HA HA HA moving along...
This page has lots of good suggestions and ideas for marking up mathematics. His implicit belief is that text browsers handle <sup> just fine.
I just downloaded eLinks. I don't know if I am a typical surfer, but I bet I would be happier with a text browser at least 66% of my online life.Someone could get great marketshare by building a broswer which can do HTML but doesn't by default. You could click a button to download the images and render the page.
Maybe something like that exists, not sure. I could probably write an Applescript to share URLs between my graphical browser and my text browser. Same functionality with twice the overhead...
But I digress.
P.S. The equation Captchas are brilliant!
Very Interesting
Doing the calculation with a 4-function calculator certainly made it more interesting! And it's also cool to see you flexing your Nickle muscles.

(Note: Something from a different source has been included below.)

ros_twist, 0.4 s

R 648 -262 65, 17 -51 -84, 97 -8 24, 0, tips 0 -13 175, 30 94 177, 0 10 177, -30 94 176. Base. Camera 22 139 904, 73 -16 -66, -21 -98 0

A practical question: What percentage of actual D&D characters which make it to a real-life role-playing session have an 18 attribute? I'm guessing it's at least double the statistical prediction. If you have a party of five characters, one of them has an "18". I guess 1-in-10 D&D characters is the product of cheating.
A technical note: There's an HTML tag which makes superscripted text, called <sup>. You could do an easy edit to convert 6**4 = 1296 to 64 = 1296, etc.
HTML superscript
I use <sup> for exponentiation occasionally. However, it's not supported by all browsers (in particular, by text-only ones). When it fails to render, it fails badly, producing 64 = 1296. This can be incredibly confusing, so I usually just give up and use typewriter-friendly notation.
As horrid as the MathML spec is, I wish all the common browsers would just finally support it by default, so that we could get some math work done.